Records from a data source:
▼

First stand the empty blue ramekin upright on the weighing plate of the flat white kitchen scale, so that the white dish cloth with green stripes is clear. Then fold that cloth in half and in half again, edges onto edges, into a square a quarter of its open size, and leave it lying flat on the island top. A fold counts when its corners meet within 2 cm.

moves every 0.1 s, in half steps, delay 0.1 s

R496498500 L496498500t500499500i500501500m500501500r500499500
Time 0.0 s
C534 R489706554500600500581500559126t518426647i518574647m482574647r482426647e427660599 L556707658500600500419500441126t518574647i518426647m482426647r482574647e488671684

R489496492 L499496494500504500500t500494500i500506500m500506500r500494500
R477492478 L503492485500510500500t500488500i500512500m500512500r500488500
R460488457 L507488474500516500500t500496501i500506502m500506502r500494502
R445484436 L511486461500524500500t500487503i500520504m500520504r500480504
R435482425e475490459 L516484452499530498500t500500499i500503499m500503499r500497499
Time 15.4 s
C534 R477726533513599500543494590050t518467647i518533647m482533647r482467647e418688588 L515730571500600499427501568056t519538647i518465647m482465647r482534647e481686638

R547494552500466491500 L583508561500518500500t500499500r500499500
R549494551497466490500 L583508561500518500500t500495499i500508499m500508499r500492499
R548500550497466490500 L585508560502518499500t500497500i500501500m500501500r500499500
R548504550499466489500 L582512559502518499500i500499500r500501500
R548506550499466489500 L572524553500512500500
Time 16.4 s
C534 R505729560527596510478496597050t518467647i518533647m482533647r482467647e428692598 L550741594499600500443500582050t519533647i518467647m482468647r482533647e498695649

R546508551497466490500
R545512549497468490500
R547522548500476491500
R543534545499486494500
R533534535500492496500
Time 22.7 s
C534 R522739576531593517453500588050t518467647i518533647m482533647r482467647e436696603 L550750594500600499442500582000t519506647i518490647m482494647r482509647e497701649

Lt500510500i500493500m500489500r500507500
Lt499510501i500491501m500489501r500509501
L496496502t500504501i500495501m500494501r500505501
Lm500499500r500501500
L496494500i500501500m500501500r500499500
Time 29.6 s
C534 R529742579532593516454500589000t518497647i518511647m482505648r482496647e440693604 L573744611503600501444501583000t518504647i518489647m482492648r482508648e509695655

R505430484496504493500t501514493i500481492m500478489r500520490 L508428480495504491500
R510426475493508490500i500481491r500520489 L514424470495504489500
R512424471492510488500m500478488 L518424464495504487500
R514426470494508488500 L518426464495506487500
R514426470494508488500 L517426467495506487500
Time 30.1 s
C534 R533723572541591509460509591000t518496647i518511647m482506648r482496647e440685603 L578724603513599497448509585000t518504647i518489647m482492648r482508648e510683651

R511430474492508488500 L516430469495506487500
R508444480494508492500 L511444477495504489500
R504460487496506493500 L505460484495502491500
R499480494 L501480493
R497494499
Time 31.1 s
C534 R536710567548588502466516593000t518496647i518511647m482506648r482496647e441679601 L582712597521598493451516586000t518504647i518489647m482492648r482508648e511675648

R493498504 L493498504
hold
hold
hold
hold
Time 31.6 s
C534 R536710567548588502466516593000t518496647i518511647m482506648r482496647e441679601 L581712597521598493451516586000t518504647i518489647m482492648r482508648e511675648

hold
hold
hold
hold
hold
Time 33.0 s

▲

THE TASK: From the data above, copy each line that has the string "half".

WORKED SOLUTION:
First stand the empty blue ramekin upright on the weighing plate of the flat white kitchen scale, so that the white dish cloth with green stripes is clear. Then fold that cloth in half and in half again, edges onto edges, into a square a quarter of its open size, and leave it lying flat on the island top. A fold counts when its corners meet within 2 cm.
moves every 0.1 s, in half steps, delay 0.1 s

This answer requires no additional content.